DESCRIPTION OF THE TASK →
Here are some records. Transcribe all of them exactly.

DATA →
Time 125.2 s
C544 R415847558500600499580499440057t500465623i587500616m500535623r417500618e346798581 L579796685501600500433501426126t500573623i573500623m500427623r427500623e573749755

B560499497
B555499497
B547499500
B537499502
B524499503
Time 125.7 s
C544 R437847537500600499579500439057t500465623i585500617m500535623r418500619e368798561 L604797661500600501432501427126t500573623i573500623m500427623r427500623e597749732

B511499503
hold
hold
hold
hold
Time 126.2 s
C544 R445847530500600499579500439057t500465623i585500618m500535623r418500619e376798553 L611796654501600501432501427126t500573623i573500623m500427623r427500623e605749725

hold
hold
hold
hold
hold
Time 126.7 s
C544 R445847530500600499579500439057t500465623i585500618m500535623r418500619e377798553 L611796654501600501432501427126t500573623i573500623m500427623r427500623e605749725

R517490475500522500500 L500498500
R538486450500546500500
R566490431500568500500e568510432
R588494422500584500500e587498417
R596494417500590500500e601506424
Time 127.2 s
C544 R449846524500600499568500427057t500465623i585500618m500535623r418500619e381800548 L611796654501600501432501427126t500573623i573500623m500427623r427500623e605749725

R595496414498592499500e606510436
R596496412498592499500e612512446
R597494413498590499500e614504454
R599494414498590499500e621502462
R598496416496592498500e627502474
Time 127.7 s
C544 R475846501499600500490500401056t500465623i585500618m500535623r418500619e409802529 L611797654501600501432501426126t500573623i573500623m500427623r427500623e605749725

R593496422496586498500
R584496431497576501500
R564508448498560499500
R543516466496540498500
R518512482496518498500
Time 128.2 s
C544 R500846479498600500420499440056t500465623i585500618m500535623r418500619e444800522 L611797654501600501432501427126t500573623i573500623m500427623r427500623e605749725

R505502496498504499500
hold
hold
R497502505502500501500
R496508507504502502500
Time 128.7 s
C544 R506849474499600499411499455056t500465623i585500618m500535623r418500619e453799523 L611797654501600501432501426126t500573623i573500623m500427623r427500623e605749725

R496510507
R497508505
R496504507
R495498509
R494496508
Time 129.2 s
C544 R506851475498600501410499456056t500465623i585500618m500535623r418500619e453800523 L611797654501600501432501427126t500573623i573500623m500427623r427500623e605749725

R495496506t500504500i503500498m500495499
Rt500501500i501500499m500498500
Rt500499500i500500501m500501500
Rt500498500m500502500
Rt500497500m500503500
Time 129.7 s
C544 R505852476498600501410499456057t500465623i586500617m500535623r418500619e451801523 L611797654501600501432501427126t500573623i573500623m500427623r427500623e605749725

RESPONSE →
Time 125.2 s
C544 R415847558500600499580499440057t500465623i587500616m500535623r417500618e346798581 L579796685501600500433501426126t500573623i573500623m500427623r427500623e573749755

B560499497
B555499497
B547499500
B537499502
B524499503
Time 125.7 s
C544 R437847537500600499579500439057t500465623i585500617m500535623r418500619e368798561 L604797661500600501432501427126t500573623i573500623m500427623r427500623e597749732

B511499503
hold
hold
hold
hold
Time 126.2 s
C544 R445847530500600499579500439057t500465623i585500618m500535623r418500619e376798553 L611796654501600501432501427126t500573623i573500623m500427623r427500623e605749725

hold
hold
hold
hold
hold
Time 126.7 s
C544 R445847530500600499579500439057t500465623i585500618m500535623r418500619e377798553 L611796654501600501432501427126t500573623i573500623m500427623r427500623e605749725

R517490475500522500500 L500498500
R538486450500546500500
R566490431500568500500e568510432
R588494422500584500500e587498417
R596494417500590500500e601506424
Time 127.2 s
C544 R449846524500600499568500427057t500465623i585500618m500535623r418500619e381800548 L611796654501600501432501427126t500573623i573500623m500427623r427500623e605749725

R595496414498592499500e606510436
R596496412498592499500e612512446
R597494413498590499500e614504454
R599494414498590499500e621502462
R598496416496592498500e627502474
Time 127.7 s
C544 R475846501499600500490500401056t500465623i585500618m500535623r418500619e409802529 L611797654501600501432501426126t500573623i573500623m500427623r427500623e605749725

R593496422496586498500
R584496431497576501500
R564508448498560499500
R543516466496540498500
R518512482496518498500
Time 128.2 s
C544 R500846479498600500420499440056t500465623i585500618m500535623r418500619e444800522 L611797654501600501432501427126t500573623i573500623m500427623r427500623e605749725

R505502496498504499500
hold
hold
R497502505502500501500
R496508507504502502500
Time 128.7 s
C544 R506849474499600499411499455056t500465623i585500618m500535623r418500619e453799523 L611797654501600501432501426126t500573623i573500623m500427623r427500623e605749725

R496510507
R497508505
R496504507
R495498509
R494496508
Time 129.2 s
C544 R506851475498600501410499456056t500465623i585500618m500535623r418500619e453800523 L611797654501600501432501427126t500573623i573500623m500427623r427500623e605749725

R495496506t500504500i503500498m500495499
Rt500501500i501500499m500498500
Rt500499500i500500501m500501500
Rt500498500m500502500
Rt500497500m500503500
Time 129.7 s
C544 R505852476498600501410499456057t500465623i586500617m500535623r418500619e451801523 L611797654501600501432501427126t500573623i573500623m500427623r427500623e605749725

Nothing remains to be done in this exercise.